When the news was first delivered to me I was in a place where I would have not felt comfortable letting the tears fall.  I thought of my kids – the kids who I thought were going to be mine for the coming school year.  I had built a great relationship with them this past year in having been their teacher for one subject.  I had written in many of their yearbooks only two weeks before, "Get ready for the best year ever!"  I thought of my scooter rides to school and how the much longer commute might make for fewer such trips.  I thought of all of the things I had moved four years ago and how they would need to be boxed up and moved once again and pitied myself in knowing that I would be the one to pack them and move them.  I thought about how all of that moving was going to take time – MY time during the vacation – and how once more the summer I had hoped for was not going to materialize.  My spirit hit rock bottom.  I needed that time both last year and this year to rejuvenate myself and to be my own cheerleader, looking forward to and planning a fantastic school year, but that time for regrowth would be compromised and again I would find myself hitting the ground running on the first day of school.

Since I wrote my last post here I spent three days in my old classroom packing up all of my things and throwing away the junk I had accumulated over the past four years.  I also hauled most of it to my new classroom.  I still have a small car full of things to take to the new place, and then I plan to take a week off before I start to take things out of the boxes and try to find homes for them in a room whose spaces are still full of the things that had belonged to the teacher I am replacing who retired.


My heart remains a little heavy but I am now beginning to look at this move is a new adventure rather than as a bitter pill to swallow.  Amazing, the resiliency of the human spirit.  I will have new kids to think of as "my kids."  I will have a new beginning at a time in my life when new beginnings aren't that common.  I will have new colleagues, new friendships to build, and a new food service from which to get my lunch!  I will make the best of this or die trying!

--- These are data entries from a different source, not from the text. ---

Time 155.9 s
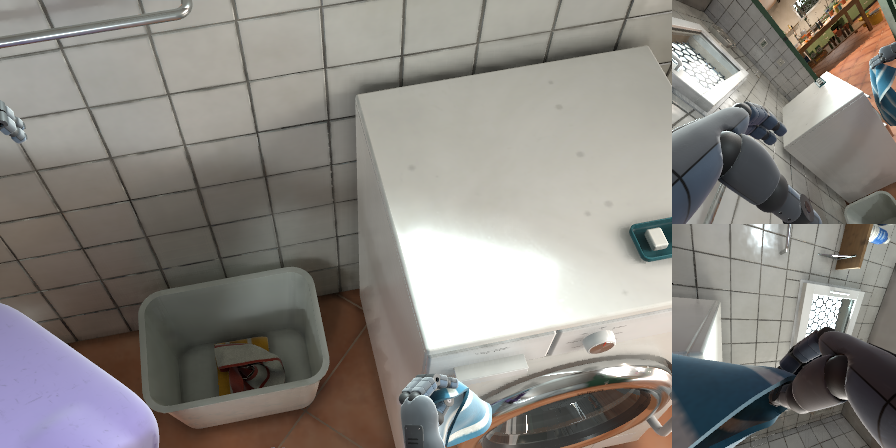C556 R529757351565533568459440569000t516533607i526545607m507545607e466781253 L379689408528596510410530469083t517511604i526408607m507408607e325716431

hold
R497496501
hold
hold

And so there isn't all that much here yet this summer about scooter rides.  Hopefully, there will be before I need to tie a necktie around my neck again, put on my best Mr. Rogers smile, and pick up a piece of chalk to write my name on a new blackboard for the first time.


And now for something completely new and different...  (Show of hands if you remember that line.)  There is a scooter group forming locally and hopefully I will get to meet some of the gang on Saturday when they are holding what they're calling "A Rally That's Not a Rally" at a park not far from here.  Ironically, I just happened to meet up with the founder of the group at a local ice cream joint last weekend about two days after having made his acquaintance on Facebook.  I almost heard "The Twilight Zone" playing in the background when we met up by chance like that.

So that's my latest report.  Happy two wheeling to all, and to all a good night!





3 comments:

irondad said...

I tend to think of myself more as a travel trailer these days. When you think of yourself as a house a lot depends on the foundation. In today's world foundations get shaken up more often. Then what do you do?

With a travel trailer you just move a bit and try something new. Like your expression of a new adventure. I call that attitude "rigidly flexible".

It was weird to see the words gang and scooter in the same context!

Joe said...

Good attitude, Dan! And, one of the last things I did before I said goodbye to the old place was pack up the quotation of yours that was on my desk for the past two years. It will be on my new one just as soon as I set everything up. More than ever, I will need to be reminded of it as I start anew.

Okay, not THAT kind of GANG!

-Joe

Unknown said...

Joe:

I know that as we age we are more inflexible towards change and the unknown. If this had been private industry it could have been worse, at least you are still working and not a down-sized statistic. You can still relieve stress by going for a ride, perhaps longer than you are used to. As you say, new people to meet, new students and a new challenge in a new place where you are the new kid.